The front page of the Sun newspaper has infuriated mental health campaigners with the front page headline “1,200 killed by mental patients”.
Although the full story stresses many of the "high risk patients" who committed murder over the last decade were let down by the system, charities and MPs accused the newspaper of stigmatising those who suffered from ill health.
Labour’s health team wrote on Twitter that the front page “disgracefully reinforced” stigma, while Rethink Mental Illness wrote "Dear @TheSunNewspaper the number of homicides by ppl w/mental health problems has gone *down*. Front page is irresponsible & wrong."
Sue Baker, director of mental health awareness charity Time to Change wrote “We are still picking up the pieces from terrible headlines 'mad psycho killers' mid to late 90s. Whatever the agenda this coverage harmful.”
Alistair Campbell tweeted: “Constant media linkage of violence and mental illness leads to violence against the mentally ill rather than by them. #stigma #timetochange.”
The Sun was also criticised for not giving enough space to figures that showed those suffering from mental illness are up to ten times more likely to be the victim of a crime than the average person.
Paul Burstow MP wrote: “Truth is people with mental health problems more likely to be victims of crime NOT perpetrators of crime."
The Sun’s managing editor Stephen Abell defended the paper’s coverage of the figures, tweeting: "But read full copy: call for better communication between agencies; piece by m-health charity; story on ill as victims?"
However Sue Baker replied: “it is the front page headline that will fuel stigma. Appreciate the inclusion of Mind comment but outweighed.”
In a statement to the Independent, Sue Baker, Paul Farmer, Chief Executive of Mind and Paul Jenkins, Chief Executive of Rethink Mental Illness said:“It’s incredibly disappointing to see a leading newspaper splash with such a sensational and damaging headline.
"The figures used are disputable: in the article itself, it’s acknowledged that the numbers of homicides by people with mental illness has actually stayed the same for decades.
"In fact some studies suggest that the numbers have gone down in recent years.

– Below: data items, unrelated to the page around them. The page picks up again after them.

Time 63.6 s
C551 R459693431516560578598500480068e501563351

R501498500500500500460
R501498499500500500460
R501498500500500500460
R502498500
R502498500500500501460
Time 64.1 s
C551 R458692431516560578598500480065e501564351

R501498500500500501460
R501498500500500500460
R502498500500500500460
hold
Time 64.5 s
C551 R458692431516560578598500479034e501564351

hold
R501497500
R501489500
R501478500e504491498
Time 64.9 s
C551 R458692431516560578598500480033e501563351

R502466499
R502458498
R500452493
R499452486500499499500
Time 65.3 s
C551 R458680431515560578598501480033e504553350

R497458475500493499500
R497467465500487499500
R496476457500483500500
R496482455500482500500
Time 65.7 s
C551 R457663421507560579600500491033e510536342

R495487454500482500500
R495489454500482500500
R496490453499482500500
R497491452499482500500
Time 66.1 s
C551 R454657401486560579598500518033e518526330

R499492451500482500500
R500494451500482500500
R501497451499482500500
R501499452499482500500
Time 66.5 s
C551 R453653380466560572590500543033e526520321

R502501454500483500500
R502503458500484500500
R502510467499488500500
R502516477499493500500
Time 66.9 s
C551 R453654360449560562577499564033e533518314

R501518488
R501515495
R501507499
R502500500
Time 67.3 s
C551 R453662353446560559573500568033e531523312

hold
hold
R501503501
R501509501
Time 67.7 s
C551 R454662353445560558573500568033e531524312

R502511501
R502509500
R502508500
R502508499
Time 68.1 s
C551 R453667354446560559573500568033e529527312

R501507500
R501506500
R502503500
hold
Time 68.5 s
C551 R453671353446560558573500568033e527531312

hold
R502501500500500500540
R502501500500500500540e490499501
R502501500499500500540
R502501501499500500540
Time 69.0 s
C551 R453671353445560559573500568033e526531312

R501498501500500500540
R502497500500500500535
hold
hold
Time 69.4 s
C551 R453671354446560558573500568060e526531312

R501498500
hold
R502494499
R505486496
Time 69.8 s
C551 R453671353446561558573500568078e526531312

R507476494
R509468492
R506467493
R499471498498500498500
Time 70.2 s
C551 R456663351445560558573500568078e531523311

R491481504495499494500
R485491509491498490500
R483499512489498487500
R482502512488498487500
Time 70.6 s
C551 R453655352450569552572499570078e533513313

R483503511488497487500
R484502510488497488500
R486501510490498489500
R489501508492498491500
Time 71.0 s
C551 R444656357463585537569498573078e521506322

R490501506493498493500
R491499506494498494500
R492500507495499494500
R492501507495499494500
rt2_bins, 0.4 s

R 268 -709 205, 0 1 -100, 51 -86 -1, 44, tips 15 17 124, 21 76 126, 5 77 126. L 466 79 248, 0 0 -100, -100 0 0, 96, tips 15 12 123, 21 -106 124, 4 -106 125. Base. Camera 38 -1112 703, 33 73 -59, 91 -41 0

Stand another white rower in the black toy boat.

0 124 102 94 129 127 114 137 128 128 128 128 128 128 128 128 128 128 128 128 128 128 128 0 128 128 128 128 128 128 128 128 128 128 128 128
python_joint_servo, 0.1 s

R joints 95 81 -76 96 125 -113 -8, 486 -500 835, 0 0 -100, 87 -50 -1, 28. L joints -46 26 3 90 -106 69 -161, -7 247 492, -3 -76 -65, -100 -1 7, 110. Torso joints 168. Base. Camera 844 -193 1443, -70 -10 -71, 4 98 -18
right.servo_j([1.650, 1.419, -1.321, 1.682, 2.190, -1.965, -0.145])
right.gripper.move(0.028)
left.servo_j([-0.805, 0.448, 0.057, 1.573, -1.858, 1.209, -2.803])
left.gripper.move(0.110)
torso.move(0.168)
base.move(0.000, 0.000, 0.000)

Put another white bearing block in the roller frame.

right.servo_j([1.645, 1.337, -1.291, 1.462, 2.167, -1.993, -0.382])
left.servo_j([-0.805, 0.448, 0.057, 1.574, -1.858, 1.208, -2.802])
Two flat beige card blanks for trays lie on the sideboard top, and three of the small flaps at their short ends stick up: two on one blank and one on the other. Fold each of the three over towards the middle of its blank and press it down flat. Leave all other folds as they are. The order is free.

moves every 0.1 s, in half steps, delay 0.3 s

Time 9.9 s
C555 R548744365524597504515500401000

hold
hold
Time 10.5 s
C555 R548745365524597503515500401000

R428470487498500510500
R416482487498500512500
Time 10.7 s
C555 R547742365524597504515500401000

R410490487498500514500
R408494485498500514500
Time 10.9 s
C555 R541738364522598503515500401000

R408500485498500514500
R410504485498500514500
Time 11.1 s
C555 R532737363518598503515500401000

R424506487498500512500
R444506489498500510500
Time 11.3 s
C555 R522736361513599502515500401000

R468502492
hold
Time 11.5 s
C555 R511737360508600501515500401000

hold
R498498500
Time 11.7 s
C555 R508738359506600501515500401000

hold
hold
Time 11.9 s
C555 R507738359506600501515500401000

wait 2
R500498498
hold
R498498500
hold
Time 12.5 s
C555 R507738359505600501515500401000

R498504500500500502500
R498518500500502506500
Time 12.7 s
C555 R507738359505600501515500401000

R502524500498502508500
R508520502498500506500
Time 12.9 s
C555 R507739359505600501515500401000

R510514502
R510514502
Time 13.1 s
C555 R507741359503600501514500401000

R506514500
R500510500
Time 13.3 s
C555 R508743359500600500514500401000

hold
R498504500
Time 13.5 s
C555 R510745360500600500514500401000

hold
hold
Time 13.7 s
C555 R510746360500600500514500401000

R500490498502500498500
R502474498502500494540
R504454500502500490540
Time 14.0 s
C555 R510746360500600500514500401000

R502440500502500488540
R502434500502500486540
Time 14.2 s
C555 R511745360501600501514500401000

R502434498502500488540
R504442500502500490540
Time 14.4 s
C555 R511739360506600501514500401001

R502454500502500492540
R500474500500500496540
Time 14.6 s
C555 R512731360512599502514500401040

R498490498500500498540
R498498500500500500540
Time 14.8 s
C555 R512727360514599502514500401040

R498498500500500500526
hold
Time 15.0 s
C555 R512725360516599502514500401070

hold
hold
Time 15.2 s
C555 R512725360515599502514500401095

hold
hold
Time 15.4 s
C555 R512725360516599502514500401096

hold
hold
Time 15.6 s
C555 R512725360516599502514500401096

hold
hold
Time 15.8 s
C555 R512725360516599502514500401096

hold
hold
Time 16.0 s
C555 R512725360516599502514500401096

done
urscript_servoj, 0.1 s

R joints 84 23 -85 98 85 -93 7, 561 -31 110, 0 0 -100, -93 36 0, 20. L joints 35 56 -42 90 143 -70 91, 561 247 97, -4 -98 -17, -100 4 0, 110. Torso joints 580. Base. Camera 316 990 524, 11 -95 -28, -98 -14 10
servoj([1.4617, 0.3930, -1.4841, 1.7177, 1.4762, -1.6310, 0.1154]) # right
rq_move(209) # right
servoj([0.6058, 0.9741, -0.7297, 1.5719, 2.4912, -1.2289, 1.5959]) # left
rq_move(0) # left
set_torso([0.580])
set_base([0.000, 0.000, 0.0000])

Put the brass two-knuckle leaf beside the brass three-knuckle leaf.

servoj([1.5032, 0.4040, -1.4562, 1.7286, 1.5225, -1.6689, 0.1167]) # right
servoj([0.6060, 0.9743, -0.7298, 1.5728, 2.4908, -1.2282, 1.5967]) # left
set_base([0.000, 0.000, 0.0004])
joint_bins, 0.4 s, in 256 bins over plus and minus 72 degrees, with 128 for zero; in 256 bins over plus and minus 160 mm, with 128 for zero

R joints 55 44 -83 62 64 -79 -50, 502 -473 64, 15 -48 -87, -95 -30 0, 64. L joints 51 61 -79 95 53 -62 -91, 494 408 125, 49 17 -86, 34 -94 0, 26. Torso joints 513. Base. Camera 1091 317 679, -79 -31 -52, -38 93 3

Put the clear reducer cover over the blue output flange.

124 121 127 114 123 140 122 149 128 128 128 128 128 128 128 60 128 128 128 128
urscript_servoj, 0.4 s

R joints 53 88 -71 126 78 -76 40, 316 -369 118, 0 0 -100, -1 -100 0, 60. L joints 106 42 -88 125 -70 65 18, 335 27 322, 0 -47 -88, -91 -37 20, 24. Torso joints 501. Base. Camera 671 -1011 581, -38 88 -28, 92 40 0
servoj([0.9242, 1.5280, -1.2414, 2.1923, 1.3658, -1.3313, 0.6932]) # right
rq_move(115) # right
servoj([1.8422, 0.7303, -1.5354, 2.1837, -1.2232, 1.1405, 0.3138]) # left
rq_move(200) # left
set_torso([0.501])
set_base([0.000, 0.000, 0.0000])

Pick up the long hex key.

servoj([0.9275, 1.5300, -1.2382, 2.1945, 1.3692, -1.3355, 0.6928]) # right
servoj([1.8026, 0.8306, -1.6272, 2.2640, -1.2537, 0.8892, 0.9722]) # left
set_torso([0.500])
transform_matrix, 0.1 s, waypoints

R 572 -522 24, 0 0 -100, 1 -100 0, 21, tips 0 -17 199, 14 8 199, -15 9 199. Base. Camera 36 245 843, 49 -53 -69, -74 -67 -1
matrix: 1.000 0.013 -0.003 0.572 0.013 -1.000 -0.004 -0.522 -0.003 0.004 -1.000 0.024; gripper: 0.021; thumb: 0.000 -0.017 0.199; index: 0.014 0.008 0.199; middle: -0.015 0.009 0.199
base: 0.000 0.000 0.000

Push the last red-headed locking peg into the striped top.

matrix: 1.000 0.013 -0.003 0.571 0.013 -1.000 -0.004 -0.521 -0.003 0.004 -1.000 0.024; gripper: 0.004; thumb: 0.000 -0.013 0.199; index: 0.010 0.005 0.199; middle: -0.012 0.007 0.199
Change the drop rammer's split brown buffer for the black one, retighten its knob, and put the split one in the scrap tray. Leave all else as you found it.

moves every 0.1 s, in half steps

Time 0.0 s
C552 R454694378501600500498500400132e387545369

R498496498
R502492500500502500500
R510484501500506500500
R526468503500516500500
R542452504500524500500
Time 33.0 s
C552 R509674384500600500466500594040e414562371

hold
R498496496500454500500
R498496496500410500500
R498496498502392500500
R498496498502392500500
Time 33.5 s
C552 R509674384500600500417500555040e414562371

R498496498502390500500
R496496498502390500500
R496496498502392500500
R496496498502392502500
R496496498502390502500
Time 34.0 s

There are 1.2 million people using secondary mental health services – the vast majority of whom pose no threat to anyone. And in reality, people with mental health problems are more likely to be victims of crime than the general population.
"We can’t afford for the call for improvements in mental health care to be led by a stigmatising debate focused on tragic but very rare incidents of violence.
"This headline, which will be seen by millions of people today, creates a completely false picture which will only fuel the stigma and prevent more people from seeking help and support when they need it, including when they are in crisis.
"We urge all media outlets to use extreme caution when reporting issues like this, and ask that they look at the guidelines produced by Time to Change, the anti-stigma campaign run by Mind and Rethink Mental Illness.”
Figures from Time to Change show people with mental health problems are more dangerous to themselves than they are to others. Actually 95 per cent of homicides are committed by people who have not been diagnosed with mental health problems.
Additionally numbers show that the number of murders committed by people diagnosed with mental health problems has stayed at a fairly constant level since the 1990s.